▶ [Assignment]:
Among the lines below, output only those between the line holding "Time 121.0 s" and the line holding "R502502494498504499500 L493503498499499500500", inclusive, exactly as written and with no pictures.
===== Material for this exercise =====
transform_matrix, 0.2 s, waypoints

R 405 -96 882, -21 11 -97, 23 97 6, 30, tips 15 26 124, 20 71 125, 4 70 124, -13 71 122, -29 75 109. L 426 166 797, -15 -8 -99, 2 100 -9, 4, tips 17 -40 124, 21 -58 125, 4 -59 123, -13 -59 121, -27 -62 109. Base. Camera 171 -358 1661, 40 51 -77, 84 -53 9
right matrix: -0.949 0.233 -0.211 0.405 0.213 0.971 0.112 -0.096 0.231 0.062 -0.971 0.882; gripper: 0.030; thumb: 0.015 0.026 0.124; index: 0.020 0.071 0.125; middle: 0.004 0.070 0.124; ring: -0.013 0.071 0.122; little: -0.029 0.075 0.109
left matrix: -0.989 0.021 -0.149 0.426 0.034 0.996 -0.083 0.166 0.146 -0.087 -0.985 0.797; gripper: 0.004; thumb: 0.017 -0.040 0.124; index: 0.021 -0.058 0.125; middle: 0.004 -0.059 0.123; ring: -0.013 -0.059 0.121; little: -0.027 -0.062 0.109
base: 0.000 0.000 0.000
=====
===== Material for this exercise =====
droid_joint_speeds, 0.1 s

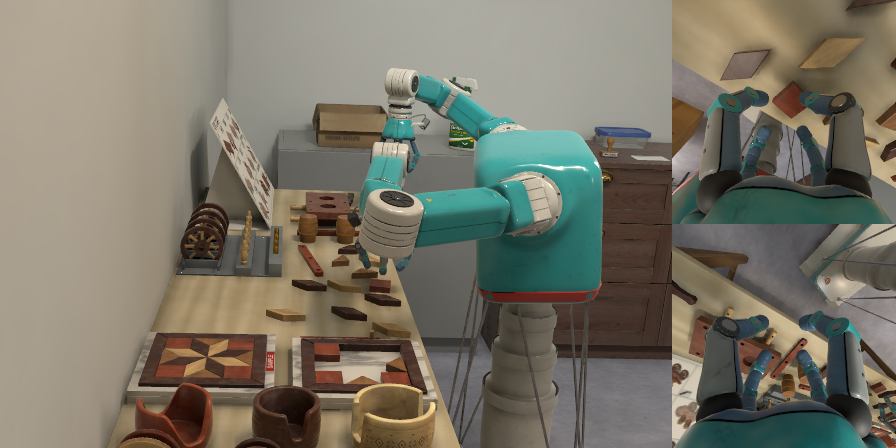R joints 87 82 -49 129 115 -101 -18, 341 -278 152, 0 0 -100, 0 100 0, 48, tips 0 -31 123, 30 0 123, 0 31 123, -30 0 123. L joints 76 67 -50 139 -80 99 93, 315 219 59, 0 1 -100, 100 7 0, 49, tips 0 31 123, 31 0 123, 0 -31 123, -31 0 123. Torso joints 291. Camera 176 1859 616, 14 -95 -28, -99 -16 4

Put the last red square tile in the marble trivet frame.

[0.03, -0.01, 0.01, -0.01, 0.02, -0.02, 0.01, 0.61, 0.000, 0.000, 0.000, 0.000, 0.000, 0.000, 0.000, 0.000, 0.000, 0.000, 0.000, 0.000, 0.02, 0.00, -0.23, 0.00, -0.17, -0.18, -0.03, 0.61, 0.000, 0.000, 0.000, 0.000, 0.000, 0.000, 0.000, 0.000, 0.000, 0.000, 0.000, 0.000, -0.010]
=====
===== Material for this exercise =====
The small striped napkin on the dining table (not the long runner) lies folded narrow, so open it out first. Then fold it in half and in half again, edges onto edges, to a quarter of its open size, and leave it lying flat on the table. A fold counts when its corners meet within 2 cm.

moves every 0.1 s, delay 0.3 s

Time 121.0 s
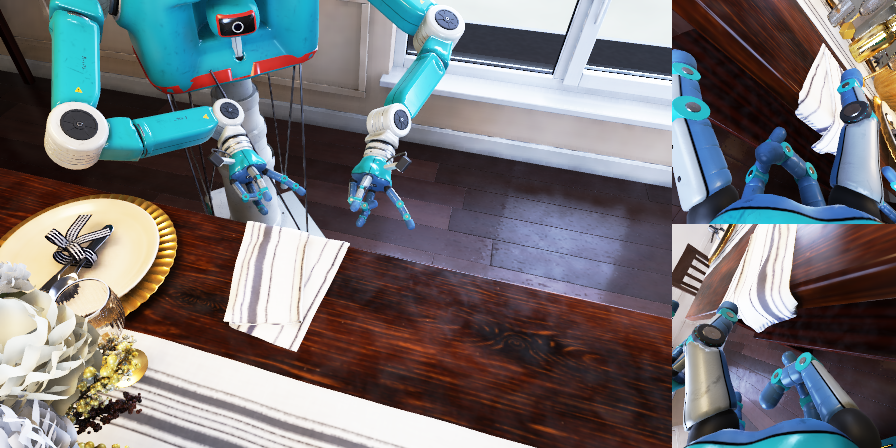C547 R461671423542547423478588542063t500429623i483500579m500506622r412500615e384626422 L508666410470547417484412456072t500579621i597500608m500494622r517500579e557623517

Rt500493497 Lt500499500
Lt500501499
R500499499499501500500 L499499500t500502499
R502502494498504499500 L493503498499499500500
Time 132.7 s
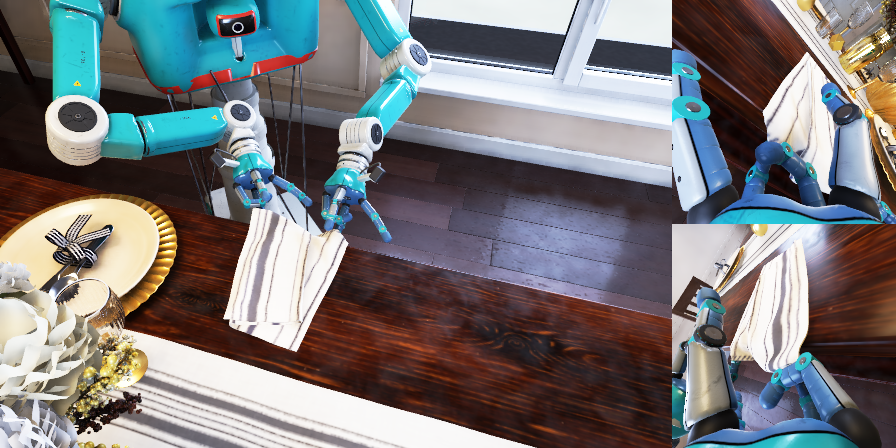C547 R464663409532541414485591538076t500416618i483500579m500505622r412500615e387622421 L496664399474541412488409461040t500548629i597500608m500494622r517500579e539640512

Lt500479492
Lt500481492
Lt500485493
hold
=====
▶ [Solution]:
Time 121.0 s
C547 R461671423542547423478588542063t500429623i483500579m500506622r412500615e384626422 L508666410470547417484412456072t500579621i597500608m500494622r517500579e557623517

Rt500493497 Lt500499500
Lt500501499
R500499499499501500500 L499499500t500502499
R502502494498504499500 L493503498499499500500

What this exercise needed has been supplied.